Thursday, 22 March 2012

Spring Thoughts

As I sit here, writing these few words, I look out onto a glorious sunny summer day. Well, it is only the 22nd. of March and therefore just the beginning of spring but it has been a wonderful day during which my wife and I have occupied ourselves with a spot of gardening. The above photograph was taken yesterday, in equally beautiful weather, in the grounds of Laurieston Castle, a short distance away from our home. Content with the the efforts of our labours, the few squares of 72% cocoa dark chocolate and the view of a blue cloudless sky, I am at peace with the world.

Local children are at play outside, content that their own labours, at the nearby school, are also completed for the day. While working outside in the garden, we heard the excited cries of the children, as they competed in some form of sports day on the school field. It is always uplifting to hear such youthful joy, particularity when it is at a little distance and the volume is not to loud! My brothers and I had a loving and secure upbringing and this should be the right of every child. It is with regret and sadness that in our society, not all children may enjoy this surely most basic right of childhood. When I come into contact with young children, I think of my own largely happy time when I was that age and ponder on what the world will be like when they reach adulthood. Indeed, what sort of world will they have to live in when they reach my antique years. Will flying cars finally exist and how will future generations cope with them constantly falling out of the sky or shall the joys of teleportation save them the daily commute to work or the dubious pleasures of the airport on their way to sunny climes or Mars or the moon.

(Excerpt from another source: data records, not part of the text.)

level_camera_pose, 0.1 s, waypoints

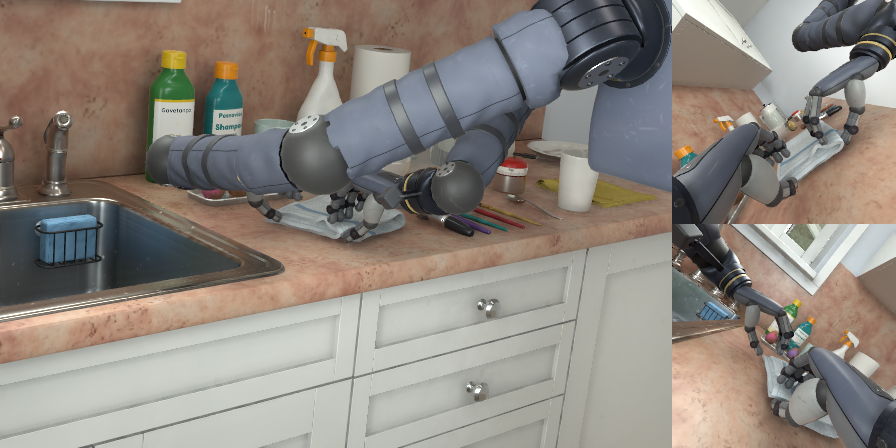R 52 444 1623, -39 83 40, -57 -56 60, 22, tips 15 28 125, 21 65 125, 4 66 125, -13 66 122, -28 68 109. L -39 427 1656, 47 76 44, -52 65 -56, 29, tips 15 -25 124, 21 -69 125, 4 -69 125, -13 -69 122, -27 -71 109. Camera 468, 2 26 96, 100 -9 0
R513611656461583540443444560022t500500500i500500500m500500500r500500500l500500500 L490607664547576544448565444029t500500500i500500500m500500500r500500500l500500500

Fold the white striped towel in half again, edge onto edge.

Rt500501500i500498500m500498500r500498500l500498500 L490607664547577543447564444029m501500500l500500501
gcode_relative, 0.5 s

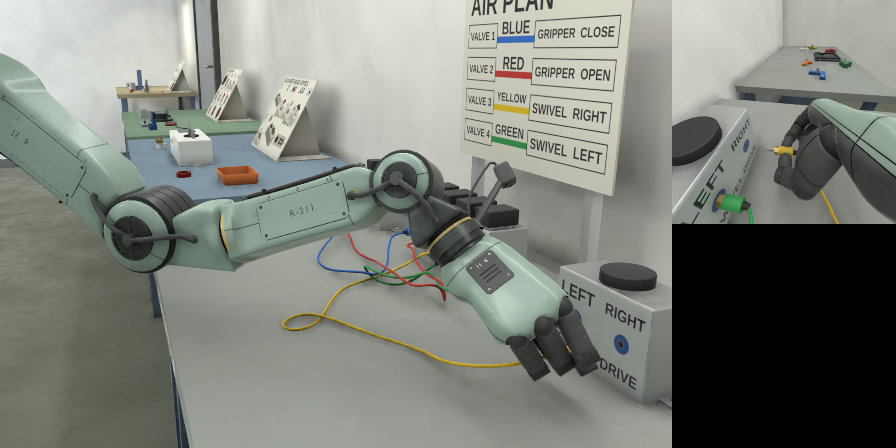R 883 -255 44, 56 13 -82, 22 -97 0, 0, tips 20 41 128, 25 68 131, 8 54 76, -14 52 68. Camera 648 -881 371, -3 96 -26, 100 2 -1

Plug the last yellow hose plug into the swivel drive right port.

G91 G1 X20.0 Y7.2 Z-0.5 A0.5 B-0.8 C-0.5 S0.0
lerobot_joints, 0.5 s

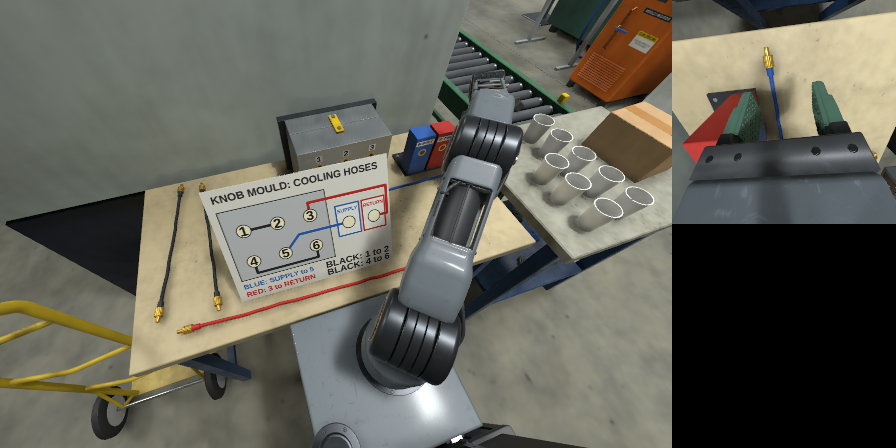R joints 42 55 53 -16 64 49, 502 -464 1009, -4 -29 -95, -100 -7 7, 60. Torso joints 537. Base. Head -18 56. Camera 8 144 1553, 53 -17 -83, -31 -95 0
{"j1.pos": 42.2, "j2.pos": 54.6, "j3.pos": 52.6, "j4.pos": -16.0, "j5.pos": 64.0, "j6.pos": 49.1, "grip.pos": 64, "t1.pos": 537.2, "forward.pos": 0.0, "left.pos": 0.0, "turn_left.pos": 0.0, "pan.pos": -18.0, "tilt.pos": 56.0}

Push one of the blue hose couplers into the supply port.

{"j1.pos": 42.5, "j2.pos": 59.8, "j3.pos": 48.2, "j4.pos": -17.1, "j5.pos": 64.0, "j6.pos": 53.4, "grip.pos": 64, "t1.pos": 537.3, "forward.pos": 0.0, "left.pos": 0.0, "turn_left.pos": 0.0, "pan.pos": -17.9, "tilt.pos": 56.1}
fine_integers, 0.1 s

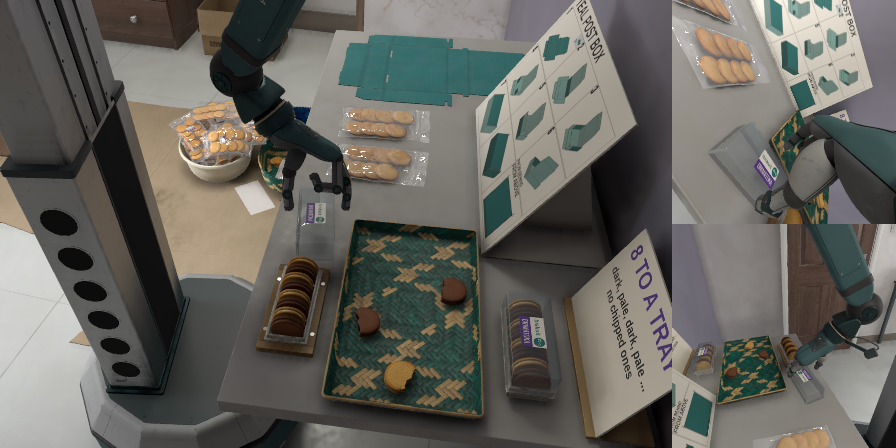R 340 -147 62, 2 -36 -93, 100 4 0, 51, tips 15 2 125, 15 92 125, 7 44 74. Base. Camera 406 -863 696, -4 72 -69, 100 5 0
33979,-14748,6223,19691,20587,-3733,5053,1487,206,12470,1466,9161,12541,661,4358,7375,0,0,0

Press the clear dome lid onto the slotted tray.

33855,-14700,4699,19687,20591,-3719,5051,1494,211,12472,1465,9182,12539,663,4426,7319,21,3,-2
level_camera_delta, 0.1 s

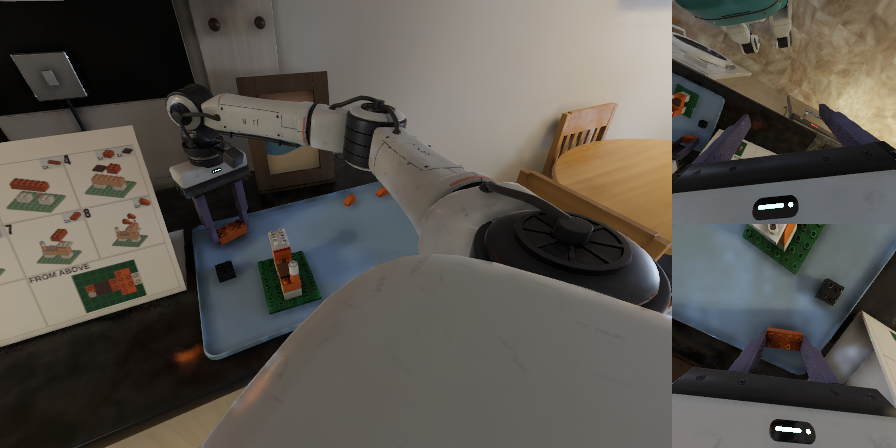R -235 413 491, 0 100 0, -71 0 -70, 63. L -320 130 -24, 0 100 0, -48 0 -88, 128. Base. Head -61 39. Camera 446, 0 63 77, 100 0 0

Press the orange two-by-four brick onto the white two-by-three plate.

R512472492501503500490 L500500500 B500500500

I hope dear reader, that you will see from the above that I am not a hater of children and will bear this in mind when reading the following rant.

Earlier this week, I was on my travels around my city when the opportunity to ease my aching legs arrived by the appearance of a number 45 bus. The 45 is one of Edinburgh's less frequent services which I seldom seem to see when on my travels. I was beginning to believe that the timetable was a work of fantasy and fiction but here it was, a number 45 bus arriving at the bus stop just as I took up my position in the queue. I started to run through all of the possible destination that this single decker bus would pass on it's route and the variety of walks that I could undertake from any of them. My joy however was short lived. The bus was packed and virtually all of the seats were taken by pupils from a primary school, which for the moment, will be nameless. When I was that age, it was drummed into you, that you should give up your seat if there was an old, disabled or pregnant person standing. Fortunately I only fall into the first category but I was still denied a seat and a little rest before embarking on the next stage of my trek, while the youngsters, no doubt bursting with energy, rested until the demands of playtime. I can still remember the often quite formidable conductors and conductresses (Ah remember them!!!) who would have enforced, with no argument, that surely reasonable acknowledgement of helping those in need of a little assistance.

I do not blame the children. However, there were five teachers/carers present and it does not seem unreasonable that one or more of them could have shown a good example and given up their seat to a crusty old geezer such as myself or indeed, the other oldtimers who were left to stand. However, that would probably spoilt a good natter as they all sat close together. The real cause of this attitude and where I place all blame is with the Parents. They are now the most powerful section of our society and seem to think that the world and everyone in it should revolve around them. They claim that their demands are for the children but I am not having it. It is they who think that the result of a few moment passion should make them special and give them an honoured position in our world. Parenting has never been easy and most of us just make it up as we go along, trying our best to give our offspring the greatest start in life. While in a decent society, we should all do our best to help parents, that should not mean that we should be bombarded with parents constant and deafening demands when they should accept the responsibilities that they brought on themselves.

Well sorry about that, it just came out. Lets hope that when the children of today become parents, they will taken on more of the responsibility, rather than expect the rest of us to do. Although I am not hopeful.

We're ready for our close-up Mr. DeMille !

Three young stars of the Spring garden.